Lua-Style Coroutines in C++

Lua's implementation of coroutines is one of my all-time favorite features of the language. This (short) paper explains the whole reasoning behind the Lua's coroutine implementation and also a little about the history of coroutines.

Sadly, coroutines are not supported out-of-the box by many modern languages, C++ included. Which brings me to the subject of this post: Lua-style coroutines in C++! For those who don't know (or were too lazy to read the paper!), Lua's coroutines support three basic operations:

• Create: Create a new coroutine object
• Resume: Run a coroutine until it yields or returns
• Yield: Suspend execution and return to the caller

To implement these three operations, I'll use a great header file: ucontext.h.

#include <vector>
#include <ucontext.h>

class Coroutine {
public:
    typedef void (*Function)(void);

    Coroutine(Function function);
    void resume();
    static void yield();

private:
    ucontext_t context_;
    std::vector&;t;char> stack_;

    static ucontext_t caller_;
    static ucontext_t callee_;
};

To start us off: a Coroutine class definition. Don't worry about the instance variables yet, we'll get to those later. I've chosen to map Lua's coroutine.create to the constructor, and coroutine.yield to Coroutine::yield.

Coroutine::Coroutine(Function function) :
    stack_(4096)
        
    getcontext(&context_);
    context_.uc_stack.ss_sp = &stack_[0];
    context_.uc_stack.ss_size = stack_.size();
    context_.uc_link = 0;
    makecontext(&context_, function, 0);
}

Here's the constructor. Notice how a 4K stack is allocated, and used to create a new context for our coroutine. Each coroutine needs to have its own stack, because the yield operation can occur at any time, even within a function that was called by the coroutine. Compare this to Python's generators, which can only yield in the top-level stack frame.

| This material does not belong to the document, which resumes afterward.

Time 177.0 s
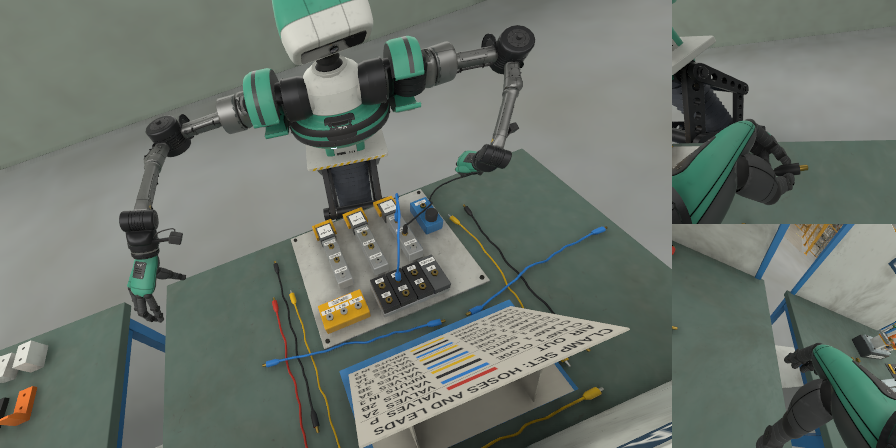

Now for the fun part! To resume a coroutine A, we need to save the context of the coroutine that called A first. Then we can run A until it yields or returns, and restore the previous context. The function swapcontext copies the current context into the first argument, and then swaps to the context specified by the second argument. In the code below, caller_ always stores the caller of the current context, and the callee_ is used to store the context of a coroutine right before it yields.

void Coroutine::resume() {
    ucontext_t save = caller_;
    // The caller context becomes the 
    // current context
    swapcontext(&caller_, &context_);
    context_ = callee_;
    caller_ = save;
}

The yield function is pretty easy. It copies the current context into callee_, and then restores the caller's context:

void Coroutine::yield() {
    swapcontext(&callee_, &caller_);
}

Done! Well almost...how about a quick demo:

void bar() {
    std::cout << "x" << std::endl;
    Coroutine::yield();
    std::cout << "z" << std::endl;
}

void foo() {
    // Start a nested coroutine from inside the 
    // current one
    Coroutine co2(bar);
    co2.resume();

    std::cout << "a" << std::endl;
    Coroutine::yield();
    std::cout << "b" << std::endl;
    Coroutine::yield();
    std::cout << "c" << std::endl;

    co2.resume();
}

int main(int argc, char** argv) {
    Coroutine co1(foo);
    co1.resume();
    co1.resume();
    co1.resume();
    std::cout << "DONE" << std::endl;
    return 0;
}

Here's the output for this short example:

x
a
b
c
z
DONE

Notice how the coroutine co2 is actually started inside of co1. In fact, the coroutines can even be passed around, returned from functions, and copied! (However, the copying is pretty expensive unless you use a copy-on-write stack). I think it might even be possible to implement software transactional memory with this coroutine class and some atomic test-and-set magic.

That's it!  Pretty simple.  Now if only Javascript had coroutines, maybe we could avoid all that crazy callback nesting.

Source: https://github.com/mfichman/lua-style-coroutines

EDIT: Coroutines are also possible to implement without ucontext.h, but you need to save the registers, flags, and stack pointer yourself. It's not really that hard, it just takes a bit of assembly.

EDIT: True Lua-style coroutines can pass parameters through the yield() and resume() calls, but that's pretty simple to implement with some template code, and I didn't want to clutter post.